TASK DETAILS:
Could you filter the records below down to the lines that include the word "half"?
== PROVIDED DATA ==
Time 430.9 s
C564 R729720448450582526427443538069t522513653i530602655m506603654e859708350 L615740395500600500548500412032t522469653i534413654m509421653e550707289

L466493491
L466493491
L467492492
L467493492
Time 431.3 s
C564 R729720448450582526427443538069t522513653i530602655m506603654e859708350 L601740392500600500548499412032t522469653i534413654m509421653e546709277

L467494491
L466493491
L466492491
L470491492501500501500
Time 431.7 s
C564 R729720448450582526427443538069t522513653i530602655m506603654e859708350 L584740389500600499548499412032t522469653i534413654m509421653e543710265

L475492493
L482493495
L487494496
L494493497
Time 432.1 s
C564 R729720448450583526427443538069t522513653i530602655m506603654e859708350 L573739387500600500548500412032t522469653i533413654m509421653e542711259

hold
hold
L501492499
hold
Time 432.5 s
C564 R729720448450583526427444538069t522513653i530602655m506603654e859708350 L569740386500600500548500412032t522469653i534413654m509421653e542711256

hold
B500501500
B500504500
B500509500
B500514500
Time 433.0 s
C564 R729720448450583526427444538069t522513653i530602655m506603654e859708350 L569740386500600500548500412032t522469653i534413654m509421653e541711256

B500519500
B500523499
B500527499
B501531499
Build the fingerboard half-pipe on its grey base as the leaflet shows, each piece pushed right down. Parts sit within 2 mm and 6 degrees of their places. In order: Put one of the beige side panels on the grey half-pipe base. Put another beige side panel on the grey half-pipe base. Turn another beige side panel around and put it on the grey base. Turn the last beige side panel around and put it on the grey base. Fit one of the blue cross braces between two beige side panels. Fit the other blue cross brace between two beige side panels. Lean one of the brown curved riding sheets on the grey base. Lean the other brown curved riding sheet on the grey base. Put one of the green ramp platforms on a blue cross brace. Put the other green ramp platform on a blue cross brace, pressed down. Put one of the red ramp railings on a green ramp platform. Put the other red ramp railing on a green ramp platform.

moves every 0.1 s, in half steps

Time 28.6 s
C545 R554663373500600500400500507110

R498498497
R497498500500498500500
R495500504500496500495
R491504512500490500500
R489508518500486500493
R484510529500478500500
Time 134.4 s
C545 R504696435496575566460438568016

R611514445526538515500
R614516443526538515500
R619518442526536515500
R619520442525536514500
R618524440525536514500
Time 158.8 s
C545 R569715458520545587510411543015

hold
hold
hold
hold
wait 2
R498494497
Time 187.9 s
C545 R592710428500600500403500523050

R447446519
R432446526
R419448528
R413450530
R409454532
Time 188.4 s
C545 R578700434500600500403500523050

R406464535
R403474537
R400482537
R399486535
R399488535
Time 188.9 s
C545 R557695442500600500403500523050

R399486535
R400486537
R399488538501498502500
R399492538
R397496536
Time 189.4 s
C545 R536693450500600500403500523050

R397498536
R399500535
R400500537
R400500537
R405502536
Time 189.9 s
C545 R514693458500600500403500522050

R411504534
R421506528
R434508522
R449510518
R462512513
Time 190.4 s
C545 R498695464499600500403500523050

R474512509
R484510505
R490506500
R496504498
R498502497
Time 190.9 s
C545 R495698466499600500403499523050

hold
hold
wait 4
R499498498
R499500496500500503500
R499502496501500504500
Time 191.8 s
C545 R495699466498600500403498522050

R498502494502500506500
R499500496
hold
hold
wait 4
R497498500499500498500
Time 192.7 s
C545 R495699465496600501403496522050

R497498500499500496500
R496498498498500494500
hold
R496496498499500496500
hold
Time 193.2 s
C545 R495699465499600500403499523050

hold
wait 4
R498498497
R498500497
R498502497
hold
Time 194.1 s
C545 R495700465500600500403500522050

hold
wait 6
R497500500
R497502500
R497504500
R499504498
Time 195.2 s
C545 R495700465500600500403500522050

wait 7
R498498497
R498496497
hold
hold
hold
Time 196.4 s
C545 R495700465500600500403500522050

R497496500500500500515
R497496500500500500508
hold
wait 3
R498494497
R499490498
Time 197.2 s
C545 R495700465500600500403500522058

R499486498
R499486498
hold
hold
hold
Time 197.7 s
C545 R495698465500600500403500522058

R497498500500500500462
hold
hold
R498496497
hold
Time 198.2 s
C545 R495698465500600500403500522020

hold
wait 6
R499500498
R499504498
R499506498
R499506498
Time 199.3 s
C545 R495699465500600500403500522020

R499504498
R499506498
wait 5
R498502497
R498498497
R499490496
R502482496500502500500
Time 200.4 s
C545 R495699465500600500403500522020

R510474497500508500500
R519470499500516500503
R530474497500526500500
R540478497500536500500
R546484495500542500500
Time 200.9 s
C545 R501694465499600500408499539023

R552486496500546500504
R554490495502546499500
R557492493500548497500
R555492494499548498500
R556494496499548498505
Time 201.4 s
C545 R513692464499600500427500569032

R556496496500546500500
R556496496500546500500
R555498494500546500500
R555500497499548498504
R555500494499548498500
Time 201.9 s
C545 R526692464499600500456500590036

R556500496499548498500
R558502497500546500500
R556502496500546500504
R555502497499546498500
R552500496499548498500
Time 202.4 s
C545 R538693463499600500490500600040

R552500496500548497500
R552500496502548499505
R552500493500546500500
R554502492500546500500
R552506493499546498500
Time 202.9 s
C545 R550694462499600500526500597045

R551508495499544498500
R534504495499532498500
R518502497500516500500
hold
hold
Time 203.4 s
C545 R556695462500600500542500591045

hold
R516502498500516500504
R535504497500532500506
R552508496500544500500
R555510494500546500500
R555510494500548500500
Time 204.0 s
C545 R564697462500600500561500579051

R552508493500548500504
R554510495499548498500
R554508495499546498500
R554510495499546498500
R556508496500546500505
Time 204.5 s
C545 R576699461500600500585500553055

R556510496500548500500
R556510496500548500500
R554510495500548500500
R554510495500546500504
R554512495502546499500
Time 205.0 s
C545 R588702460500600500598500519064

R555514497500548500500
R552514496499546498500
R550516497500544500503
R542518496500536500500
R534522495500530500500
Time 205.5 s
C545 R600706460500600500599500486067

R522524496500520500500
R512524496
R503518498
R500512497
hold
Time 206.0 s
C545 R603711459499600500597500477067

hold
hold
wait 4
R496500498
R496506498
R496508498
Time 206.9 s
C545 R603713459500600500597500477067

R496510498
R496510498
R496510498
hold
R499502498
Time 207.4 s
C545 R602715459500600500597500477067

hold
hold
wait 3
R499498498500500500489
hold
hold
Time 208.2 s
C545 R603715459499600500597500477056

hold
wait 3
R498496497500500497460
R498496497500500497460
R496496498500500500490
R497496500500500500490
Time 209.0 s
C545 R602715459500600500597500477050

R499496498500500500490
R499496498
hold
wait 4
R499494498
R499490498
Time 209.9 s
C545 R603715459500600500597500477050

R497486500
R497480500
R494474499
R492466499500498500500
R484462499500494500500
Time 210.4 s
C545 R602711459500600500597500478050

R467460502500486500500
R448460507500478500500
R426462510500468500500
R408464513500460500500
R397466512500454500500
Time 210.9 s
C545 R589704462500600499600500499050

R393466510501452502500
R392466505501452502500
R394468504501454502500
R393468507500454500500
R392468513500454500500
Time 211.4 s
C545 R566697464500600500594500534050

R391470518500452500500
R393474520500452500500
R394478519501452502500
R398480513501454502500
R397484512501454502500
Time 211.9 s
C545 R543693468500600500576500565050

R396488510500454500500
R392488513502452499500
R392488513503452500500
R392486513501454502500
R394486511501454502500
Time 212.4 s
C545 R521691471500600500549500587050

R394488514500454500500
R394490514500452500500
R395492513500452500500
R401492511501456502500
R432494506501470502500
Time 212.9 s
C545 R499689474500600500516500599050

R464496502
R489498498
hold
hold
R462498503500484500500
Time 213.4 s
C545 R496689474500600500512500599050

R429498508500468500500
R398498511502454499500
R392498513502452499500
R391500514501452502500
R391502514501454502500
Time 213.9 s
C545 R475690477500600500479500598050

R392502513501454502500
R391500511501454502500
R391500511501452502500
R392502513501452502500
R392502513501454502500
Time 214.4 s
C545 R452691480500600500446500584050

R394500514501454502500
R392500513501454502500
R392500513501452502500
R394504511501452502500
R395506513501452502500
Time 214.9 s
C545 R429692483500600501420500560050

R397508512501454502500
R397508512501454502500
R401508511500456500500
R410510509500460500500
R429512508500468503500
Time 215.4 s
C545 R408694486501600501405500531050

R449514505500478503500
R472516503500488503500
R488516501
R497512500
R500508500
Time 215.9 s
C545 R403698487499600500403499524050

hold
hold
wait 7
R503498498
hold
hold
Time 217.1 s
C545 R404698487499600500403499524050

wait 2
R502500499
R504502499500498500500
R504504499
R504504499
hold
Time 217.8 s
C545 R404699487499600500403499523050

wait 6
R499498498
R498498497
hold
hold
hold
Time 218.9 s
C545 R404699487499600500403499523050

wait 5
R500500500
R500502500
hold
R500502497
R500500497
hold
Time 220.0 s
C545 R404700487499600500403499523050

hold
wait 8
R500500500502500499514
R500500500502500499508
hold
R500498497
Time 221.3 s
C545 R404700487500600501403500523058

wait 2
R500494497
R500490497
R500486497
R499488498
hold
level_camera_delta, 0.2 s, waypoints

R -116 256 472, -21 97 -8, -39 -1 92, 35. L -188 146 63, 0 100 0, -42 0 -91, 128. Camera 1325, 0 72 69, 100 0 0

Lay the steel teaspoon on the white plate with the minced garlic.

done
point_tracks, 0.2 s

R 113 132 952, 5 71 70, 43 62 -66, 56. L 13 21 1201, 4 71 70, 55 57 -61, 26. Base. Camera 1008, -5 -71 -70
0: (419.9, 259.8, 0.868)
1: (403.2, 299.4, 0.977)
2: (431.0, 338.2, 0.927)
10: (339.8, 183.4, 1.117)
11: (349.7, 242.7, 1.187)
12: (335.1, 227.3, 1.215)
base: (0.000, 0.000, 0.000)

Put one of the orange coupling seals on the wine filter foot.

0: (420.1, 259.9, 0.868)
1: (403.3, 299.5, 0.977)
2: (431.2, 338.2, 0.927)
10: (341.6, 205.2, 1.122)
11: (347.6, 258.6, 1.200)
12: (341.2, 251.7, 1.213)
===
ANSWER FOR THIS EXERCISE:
Build the fingerboard half-pipe on its grey base as the leaflet shows, each piece pushed right down. Parts sit within 2 mm and 6 degrees of their places. In order: Put one of the beige side panels on the grey half-pipe base. Put another beige side panel on the grey half-pipe base. Turn another beige side panel around and put it on the grey base. Turn the last beige side panel around and put it on the grey base. Fit one of the blue cross braces between two beige side panels. Fit the other blue cross brace between two beige side panels. Lean one of the brown curved riding sheets on the grey base. Lean the other brown curved riding sheet on the grey base. Put one of the green ramp platforms on a blue cross brace. Put the other green ramp platform on a blue cross brace, pressed down. Put one of the red ramp railings on a green ramp platform. Put the other red ramp railing on a green ramp platform.
moves every 0.1 s, in half steps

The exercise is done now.